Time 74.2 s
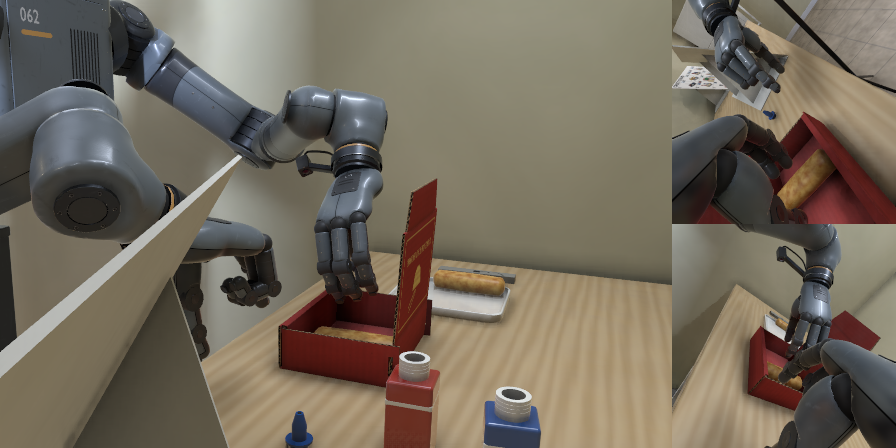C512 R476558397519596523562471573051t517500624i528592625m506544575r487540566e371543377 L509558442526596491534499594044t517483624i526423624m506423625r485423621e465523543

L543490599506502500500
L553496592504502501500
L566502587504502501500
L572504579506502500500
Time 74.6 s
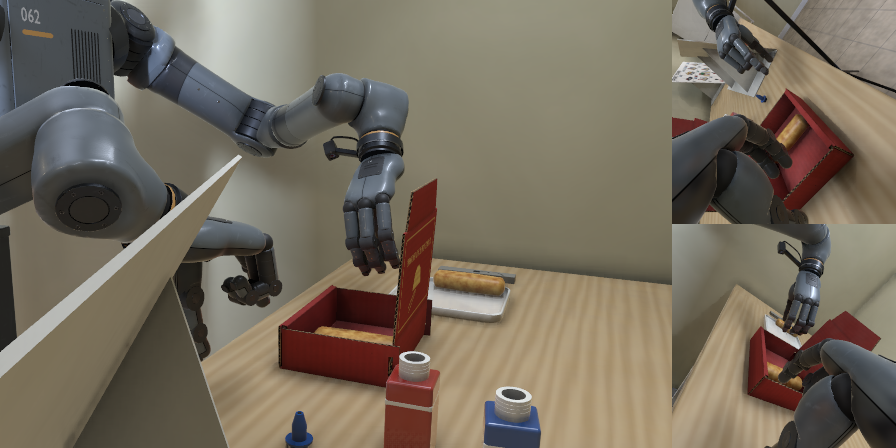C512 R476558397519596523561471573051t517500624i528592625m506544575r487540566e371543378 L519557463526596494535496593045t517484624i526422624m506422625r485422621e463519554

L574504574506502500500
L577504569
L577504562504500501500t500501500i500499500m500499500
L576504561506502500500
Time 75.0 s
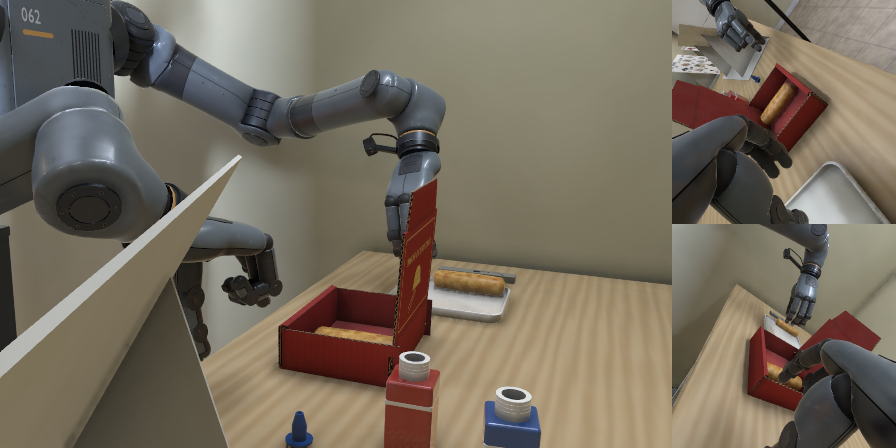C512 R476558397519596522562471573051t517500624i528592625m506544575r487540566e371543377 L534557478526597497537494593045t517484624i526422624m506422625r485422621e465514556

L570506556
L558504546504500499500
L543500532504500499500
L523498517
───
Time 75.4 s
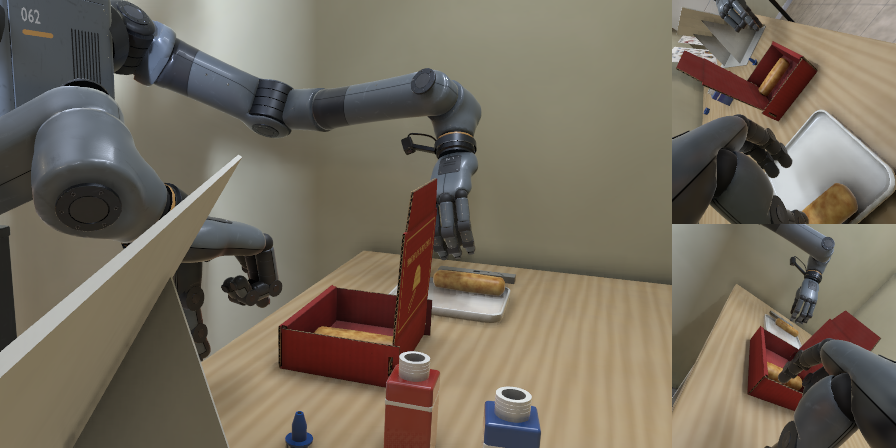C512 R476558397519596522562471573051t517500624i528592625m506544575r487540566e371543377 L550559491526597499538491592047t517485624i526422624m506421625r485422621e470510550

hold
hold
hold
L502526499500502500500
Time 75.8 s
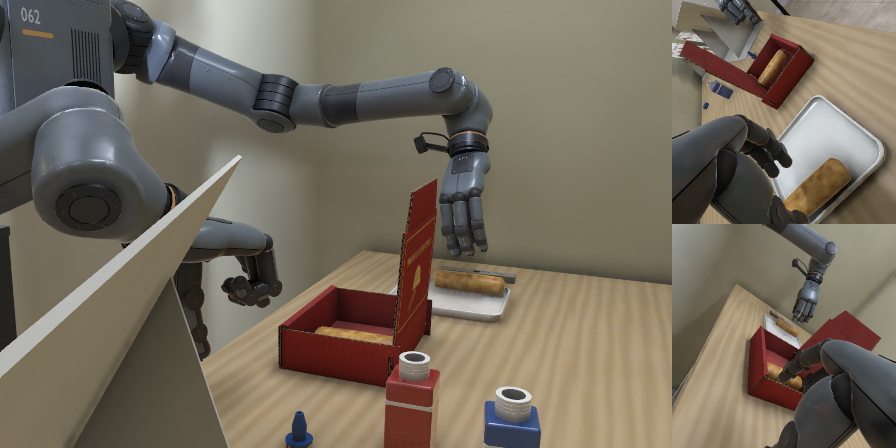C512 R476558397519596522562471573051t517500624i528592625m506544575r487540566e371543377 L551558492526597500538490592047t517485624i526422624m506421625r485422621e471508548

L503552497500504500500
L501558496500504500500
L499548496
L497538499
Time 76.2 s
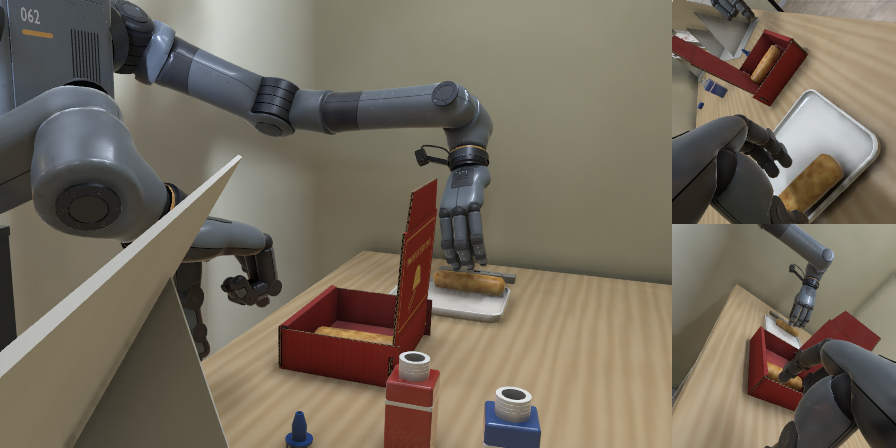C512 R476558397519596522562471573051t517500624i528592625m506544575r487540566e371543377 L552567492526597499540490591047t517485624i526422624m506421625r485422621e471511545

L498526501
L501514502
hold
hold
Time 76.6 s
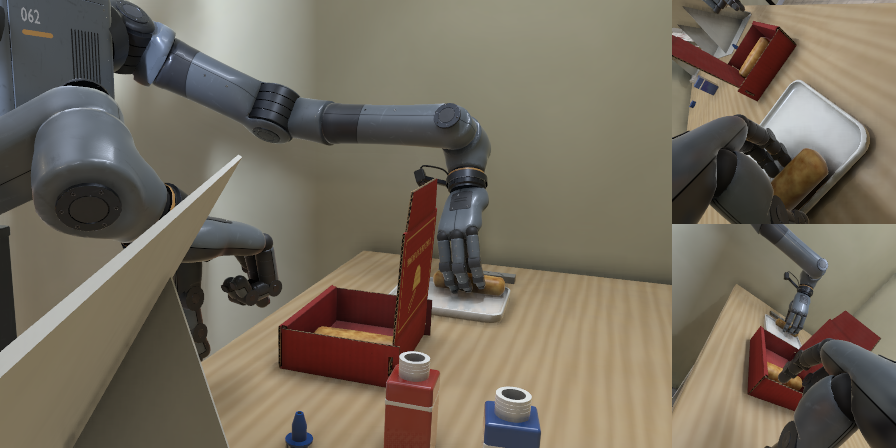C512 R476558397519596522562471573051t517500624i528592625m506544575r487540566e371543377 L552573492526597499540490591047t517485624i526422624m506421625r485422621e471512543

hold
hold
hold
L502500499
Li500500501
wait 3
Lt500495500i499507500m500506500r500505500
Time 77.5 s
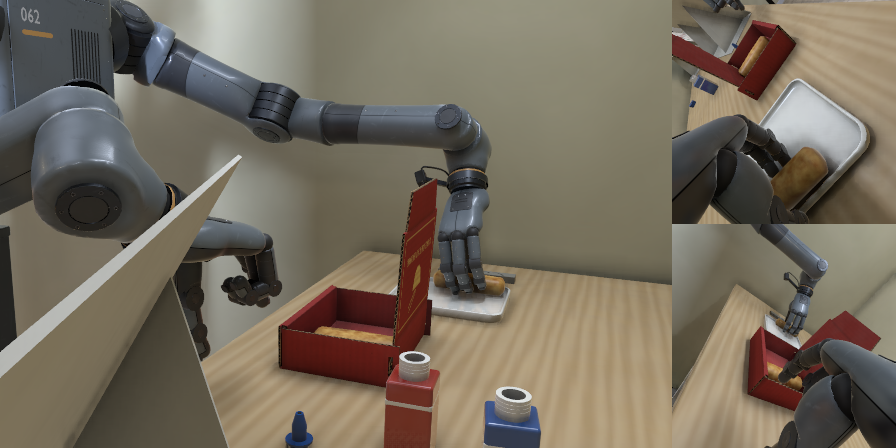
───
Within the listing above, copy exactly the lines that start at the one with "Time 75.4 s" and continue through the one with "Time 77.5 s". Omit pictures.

Time 75.4 s
C512 R476558397519596522562471573051t517500624i528592625m506544575r487540566e371543377 L550559491526597499538491592047t517485624i526422624m506421625r485422621e470510550

hold
hold
hold
L502526499500502500500
Time 75.8 s
C512 R476558397519596522562471573051t517500624i528592625m506544575r487540566e371543377 L551558492526597500538490592047t517485624i526422624m506421625r485422621e471508548

L503552497500504500500
L501558496500504500500
L499548496
L497538499
Time 76.2 s
C512 R476558397519596522562471573051t517500624i528592625m506544575r487540566e371543377 L552567492526597499540490591047t517485624i526422624m506421625r485422621e471511545

L498526501
L501514502
hold
hold
Time 76.6 s
C512 R476558397519596522562471573051t517500624i528592625m506544575r487540566e371543377 L552573492526597499540490591047t517485624i526422624m506421625r485422621e471512543

hold
hold
hold
L502500499
Li500500501
wait 3
Lt500495500i499507500m500506500r500505500
Time 77.5 s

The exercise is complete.